The docs sent me for a scan, I avoided theatre, and was back on the ward an hour later. The docs came round, told me the good news, and asked where the offending rock was. I mumbled something about giving it to the nurses, keen not to drop anyone in it, and off they went to locate my opal. 5 minutes later, they, of course, returned empty handed, and suggested it must have manifested itself ethereally from now on, but they would remind the nurses to keep precious stones and other loot from now on. I could phone wifey to get me and have some food.
Ronny J was on the phone again to his missus. It appeared she was downstairs, but as visiting hadn’t yet started, there she sat. Probably hoping that he’d be clean, and maybe even relieved, by the time she got there. Imagine his face when my family waltzed in and sat down. In his chair. I’ll never know if Ron got his wash, or his happy ending. Because my loving family whisked me away for an ice cream sundae at Macca’s next door, before I took a turn for the worse and was hit by “hospital lag” and had to hit the sack.
I had only just started back at work. Two nights of staying awake, trapped in the revolving doors of perception, unfortunately lead to one hell of a hangover, along with the battering and bruising of my insides. I had to take a couple of days off, and to my horror, became the person with no sick time. My cancer op had wiped it all out, and I’d only been back a week, and hadn’t accrued anymore. My own worst critic, on paper I looked like a slacker. I mentally flagellated myself and made a note to not take any more days off.
In other news, I continue in the role of cancer survivor, keen to get on with life. My waterworks seem fine. Sexy part warning….I can get a bit of lob on, but I hope it continues to improve over time. Wifey’s happy enough thank fuck. Following a barrel of pro-biotics, my errant bowel has stepped back in line, and I seem to be able to tolerate coffee again. Alcohol continues to seriously fuck me up, and so I’m virtually tee-total.
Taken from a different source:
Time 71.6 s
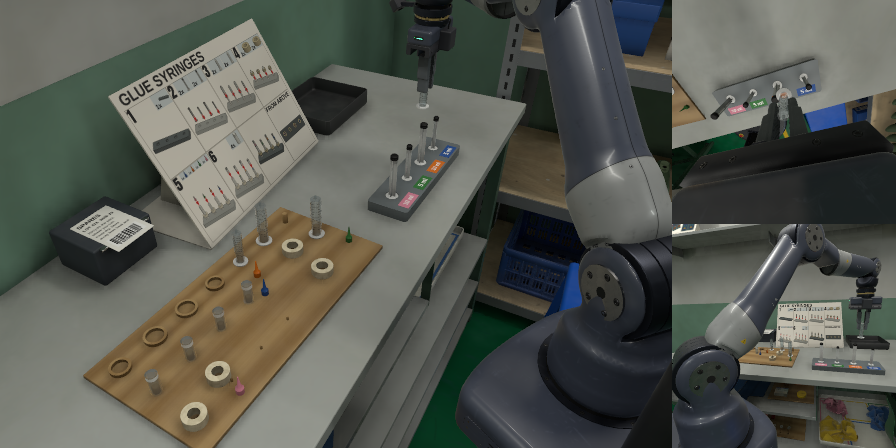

I can’t see how it can be the surgery, maybe it’s the Viagra i have to take daily, or my BP pills, or maybe it’s just because I have stopped drinking a beer or a wine every day. Whenever I have a drink, I sweat torrents and get super stuffed up in my nose and sinuses. Who knows how that will go. My discharge summary, from last weeks kidney stone, came the other day. All these blood tests and scans picked up that I’m still a bit anaemic from the surgery, and I’ve got a fatty liver, so stopping the booze is probably for the best. The anaemia may have accounted for the fatigue over the last few months, and so hopefully that’s all on the up too.
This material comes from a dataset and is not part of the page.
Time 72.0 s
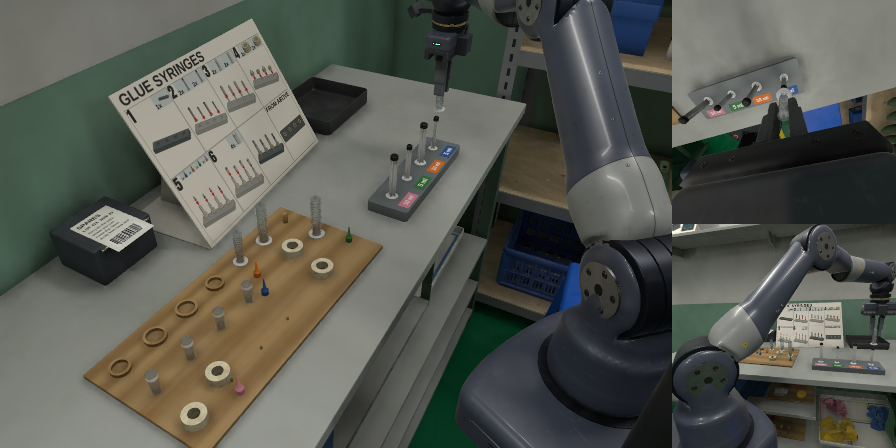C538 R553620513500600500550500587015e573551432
Finally, you may remember that I mentioned my on-line friend Jim, who was blogging away about his journey with metastatic prostate cancer. We read and commented on each others blogs, and sent emails to one another once in a while. Jim died at the weekend. I think he was 63. He couldn’t be cured, but we talked as if he had months, maybe longer, before the end of the road. Turns out it was just weeks and he was still writing until very recently. That lovely man was an inspiration, and although I never met him, I will miss him, and grieve as if he was my family. RIP.